We all know that patience with the VA wore thin long ago.
One of the many remarkable results of that impatience is that Vietnam Veterans
of San Diego created what is now known as Veterans Village of San Diego rather
than wait for the VA to get its own act together and truly serve homeless
drug-addicted combat Veterans. Fortunately, Veterans Village of San Diego has
shown by example what can be done when Veterans truly come first.

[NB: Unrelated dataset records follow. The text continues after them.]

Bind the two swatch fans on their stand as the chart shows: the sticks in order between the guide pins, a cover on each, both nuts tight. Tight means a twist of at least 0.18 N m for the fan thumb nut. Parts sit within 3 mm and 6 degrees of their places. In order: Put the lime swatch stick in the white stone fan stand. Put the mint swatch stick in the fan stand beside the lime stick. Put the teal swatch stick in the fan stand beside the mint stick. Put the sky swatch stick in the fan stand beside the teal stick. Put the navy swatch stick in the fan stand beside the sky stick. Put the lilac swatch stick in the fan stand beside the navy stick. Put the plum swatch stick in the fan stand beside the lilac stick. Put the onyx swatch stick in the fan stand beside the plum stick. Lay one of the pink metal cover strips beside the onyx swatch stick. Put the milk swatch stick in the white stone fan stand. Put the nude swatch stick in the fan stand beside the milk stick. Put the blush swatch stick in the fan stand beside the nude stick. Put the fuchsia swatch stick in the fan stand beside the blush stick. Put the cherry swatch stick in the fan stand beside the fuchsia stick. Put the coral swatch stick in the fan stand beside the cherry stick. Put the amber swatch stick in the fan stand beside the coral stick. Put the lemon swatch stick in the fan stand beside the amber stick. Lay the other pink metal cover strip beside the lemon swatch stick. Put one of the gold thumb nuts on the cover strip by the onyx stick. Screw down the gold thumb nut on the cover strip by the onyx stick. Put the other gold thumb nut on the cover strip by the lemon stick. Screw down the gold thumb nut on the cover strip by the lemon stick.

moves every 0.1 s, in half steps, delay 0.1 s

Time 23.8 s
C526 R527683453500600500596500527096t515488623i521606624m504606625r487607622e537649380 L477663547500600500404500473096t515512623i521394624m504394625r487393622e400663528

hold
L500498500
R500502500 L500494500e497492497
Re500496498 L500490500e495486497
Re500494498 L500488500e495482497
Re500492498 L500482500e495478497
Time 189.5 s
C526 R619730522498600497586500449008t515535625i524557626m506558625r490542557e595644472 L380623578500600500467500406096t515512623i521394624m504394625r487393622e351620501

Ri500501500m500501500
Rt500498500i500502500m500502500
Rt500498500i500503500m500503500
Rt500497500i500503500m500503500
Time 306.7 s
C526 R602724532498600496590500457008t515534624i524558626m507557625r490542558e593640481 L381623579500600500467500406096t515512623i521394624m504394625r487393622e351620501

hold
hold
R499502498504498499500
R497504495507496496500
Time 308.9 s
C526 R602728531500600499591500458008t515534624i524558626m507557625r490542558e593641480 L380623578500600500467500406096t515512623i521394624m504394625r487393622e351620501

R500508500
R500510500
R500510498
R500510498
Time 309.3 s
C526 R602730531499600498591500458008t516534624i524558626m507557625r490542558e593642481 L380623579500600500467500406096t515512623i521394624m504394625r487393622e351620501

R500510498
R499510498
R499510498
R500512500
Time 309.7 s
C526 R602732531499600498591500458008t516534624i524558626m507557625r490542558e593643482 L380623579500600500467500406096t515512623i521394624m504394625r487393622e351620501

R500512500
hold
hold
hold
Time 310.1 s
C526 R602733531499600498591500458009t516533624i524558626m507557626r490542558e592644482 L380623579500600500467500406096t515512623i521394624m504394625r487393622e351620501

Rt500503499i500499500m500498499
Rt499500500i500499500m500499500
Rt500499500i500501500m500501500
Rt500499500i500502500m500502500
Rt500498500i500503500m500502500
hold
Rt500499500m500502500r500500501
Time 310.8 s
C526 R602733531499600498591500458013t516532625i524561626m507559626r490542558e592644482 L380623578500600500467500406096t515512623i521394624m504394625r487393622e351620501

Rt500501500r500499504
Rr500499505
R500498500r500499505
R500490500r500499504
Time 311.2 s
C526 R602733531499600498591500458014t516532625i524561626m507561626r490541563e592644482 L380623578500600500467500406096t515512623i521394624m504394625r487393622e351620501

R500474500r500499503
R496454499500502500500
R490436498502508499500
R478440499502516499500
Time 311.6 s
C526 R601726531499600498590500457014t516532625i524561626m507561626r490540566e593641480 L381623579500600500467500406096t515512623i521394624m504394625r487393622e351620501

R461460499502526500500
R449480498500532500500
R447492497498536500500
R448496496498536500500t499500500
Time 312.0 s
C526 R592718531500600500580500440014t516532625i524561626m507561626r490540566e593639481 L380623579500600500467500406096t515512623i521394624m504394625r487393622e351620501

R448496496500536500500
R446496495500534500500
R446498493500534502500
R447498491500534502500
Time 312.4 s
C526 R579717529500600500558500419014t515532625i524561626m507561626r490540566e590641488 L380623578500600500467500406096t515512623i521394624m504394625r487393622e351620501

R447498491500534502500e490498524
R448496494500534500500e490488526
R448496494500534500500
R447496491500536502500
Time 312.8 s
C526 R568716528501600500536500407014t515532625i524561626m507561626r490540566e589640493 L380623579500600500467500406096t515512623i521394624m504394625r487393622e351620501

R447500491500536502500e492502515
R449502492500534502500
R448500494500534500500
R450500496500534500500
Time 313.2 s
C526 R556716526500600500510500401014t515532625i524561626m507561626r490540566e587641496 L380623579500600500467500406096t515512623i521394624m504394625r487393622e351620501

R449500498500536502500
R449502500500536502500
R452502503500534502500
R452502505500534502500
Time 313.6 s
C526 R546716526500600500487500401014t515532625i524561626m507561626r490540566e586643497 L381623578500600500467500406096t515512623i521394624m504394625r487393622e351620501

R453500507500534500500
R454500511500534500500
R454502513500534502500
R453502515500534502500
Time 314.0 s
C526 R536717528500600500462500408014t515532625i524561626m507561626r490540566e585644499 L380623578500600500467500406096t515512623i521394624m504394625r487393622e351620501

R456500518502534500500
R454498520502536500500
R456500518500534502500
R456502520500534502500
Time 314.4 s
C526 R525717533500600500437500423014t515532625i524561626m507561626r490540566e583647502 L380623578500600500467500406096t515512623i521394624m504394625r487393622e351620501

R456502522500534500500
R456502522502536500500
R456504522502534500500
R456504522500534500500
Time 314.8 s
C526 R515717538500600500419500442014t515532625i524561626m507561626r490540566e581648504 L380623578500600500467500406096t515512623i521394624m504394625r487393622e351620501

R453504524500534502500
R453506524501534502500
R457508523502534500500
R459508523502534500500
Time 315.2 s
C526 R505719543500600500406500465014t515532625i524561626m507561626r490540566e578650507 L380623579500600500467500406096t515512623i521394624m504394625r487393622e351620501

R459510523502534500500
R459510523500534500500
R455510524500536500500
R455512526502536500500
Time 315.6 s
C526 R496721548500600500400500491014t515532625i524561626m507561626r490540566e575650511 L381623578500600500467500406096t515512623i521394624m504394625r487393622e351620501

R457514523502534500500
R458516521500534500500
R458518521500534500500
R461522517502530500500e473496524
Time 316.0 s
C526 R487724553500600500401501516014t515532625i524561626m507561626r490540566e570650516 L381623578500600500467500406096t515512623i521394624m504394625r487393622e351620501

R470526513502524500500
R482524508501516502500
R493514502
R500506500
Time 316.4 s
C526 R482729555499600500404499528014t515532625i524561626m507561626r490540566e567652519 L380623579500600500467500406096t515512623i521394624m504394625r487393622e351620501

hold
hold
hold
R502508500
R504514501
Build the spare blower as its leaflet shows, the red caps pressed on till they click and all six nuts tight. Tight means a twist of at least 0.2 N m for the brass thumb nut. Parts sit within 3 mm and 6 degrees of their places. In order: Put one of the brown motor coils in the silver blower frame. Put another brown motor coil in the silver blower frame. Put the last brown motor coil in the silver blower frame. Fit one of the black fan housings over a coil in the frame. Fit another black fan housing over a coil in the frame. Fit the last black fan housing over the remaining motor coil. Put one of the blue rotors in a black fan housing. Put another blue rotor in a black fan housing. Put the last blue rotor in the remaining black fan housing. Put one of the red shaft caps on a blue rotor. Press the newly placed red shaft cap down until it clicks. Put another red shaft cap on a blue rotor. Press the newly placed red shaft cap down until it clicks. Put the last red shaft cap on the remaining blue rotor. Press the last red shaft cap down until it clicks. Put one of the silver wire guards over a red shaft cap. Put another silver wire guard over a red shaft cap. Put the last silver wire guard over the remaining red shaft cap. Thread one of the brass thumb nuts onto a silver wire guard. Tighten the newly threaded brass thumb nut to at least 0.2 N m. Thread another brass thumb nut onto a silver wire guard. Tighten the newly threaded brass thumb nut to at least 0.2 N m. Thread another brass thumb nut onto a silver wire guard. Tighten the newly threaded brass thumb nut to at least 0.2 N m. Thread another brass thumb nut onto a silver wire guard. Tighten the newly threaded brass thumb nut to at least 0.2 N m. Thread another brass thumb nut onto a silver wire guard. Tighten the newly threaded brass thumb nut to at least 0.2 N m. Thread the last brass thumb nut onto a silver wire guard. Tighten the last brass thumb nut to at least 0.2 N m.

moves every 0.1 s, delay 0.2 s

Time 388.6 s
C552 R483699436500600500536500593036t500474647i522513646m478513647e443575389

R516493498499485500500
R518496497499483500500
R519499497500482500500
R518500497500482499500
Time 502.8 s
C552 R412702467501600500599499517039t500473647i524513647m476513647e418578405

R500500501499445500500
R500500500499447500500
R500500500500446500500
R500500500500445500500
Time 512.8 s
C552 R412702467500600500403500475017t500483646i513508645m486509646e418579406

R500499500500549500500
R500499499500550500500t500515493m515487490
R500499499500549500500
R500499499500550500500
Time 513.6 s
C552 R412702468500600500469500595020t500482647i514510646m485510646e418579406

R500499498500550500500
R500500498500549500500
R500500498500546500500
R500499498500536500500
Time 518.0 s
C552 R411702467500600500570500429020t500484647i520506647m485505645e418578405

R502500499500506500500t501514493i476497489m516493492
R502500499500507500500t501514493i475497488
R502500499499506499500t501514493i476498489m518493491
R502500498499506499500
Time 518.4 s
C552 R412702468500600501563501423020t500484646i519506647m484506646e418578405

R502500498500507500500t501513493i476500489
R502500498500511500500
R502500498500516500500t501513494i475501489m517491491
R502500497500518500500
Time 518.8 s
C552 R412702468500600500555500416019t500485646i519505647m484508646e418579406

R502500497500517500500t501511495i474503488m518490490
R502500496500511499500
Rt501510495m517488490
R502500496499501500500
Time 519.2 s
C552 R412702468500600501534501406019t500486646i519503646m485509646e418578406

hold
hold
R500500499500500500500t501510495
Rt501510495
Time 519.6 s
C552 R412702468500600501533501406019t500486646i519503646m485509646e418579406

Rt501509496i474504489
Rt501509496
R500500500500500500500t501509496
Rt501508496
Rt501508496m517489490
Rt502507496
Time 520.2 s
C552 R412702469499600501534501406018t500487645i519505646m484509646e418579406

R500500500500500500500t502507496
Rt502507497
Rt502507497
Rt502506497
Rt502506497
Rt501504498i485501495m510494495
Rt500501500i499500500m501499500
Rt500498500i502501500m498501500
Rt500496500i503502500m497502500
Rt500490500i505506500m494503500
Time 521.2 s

Doubtless there are many remarkable individuals serving the
VA, but it’s a shame that the VA’s own computer systems limit the effectiveness
of the individuals working there. Part of my life was spent as an IT systems
analyst, and I would like to offer insight and suggestions from my own
experience of the Veterans Administration San Diego Healthcare System (VASDHS) over
the last few months, seen from the point of view of a friend who is a disabled
Veteran.
One example:
How is it that medical procedures at VASDHS can be cancelled
last minute without notification to transportation services? My friend was told
he had lost transportation privileges because a van came to pick him up for a
procedure that had been cancelled. The cancellation computer failed to advise
the transportation computer, which made more work the human beings serving the
Veteran as well as the Veteran himself. That’s not putting Veterans first.
Another example:
Why is it that my Veteran friend can be called to an urgent
appointment with less than 24 hours’ notice, requiring him to arrange his own
transportation, only to wait hours for that care to be given after arriving on
time as demanded? That doesn’t seem to be putting Veterans first.
Yet another:
How can the VA computer system cancel all transportation
contracts for disabled Veterans without first checking to see if those Veterans
have appointments on the books? This happened today at the VASDHS, and it put a
number of excellent VA staffers into damage control mode. How can that be
putting Veterans first?
Finally:
A Veteran trying to respond to chain yanking in any of these
examples is told to call the “Primary Care Call Center.” The capable caring
call center crew has only one way to put Veterans first: send an email message
to the proper Primary Care provider. In this open-ended system, there is no
guarantee that the Veteran will get a response, and the system is useless in
some cases since the only response window offered by the call center is “two to
three working days.” A disabled Veteran without transportation who must be at
appointments with less than 24 hours to respond doesn’t have two to three
working days. In this case, the only thing that is being put first is an
open-ended broken system with no accountability programmed into it.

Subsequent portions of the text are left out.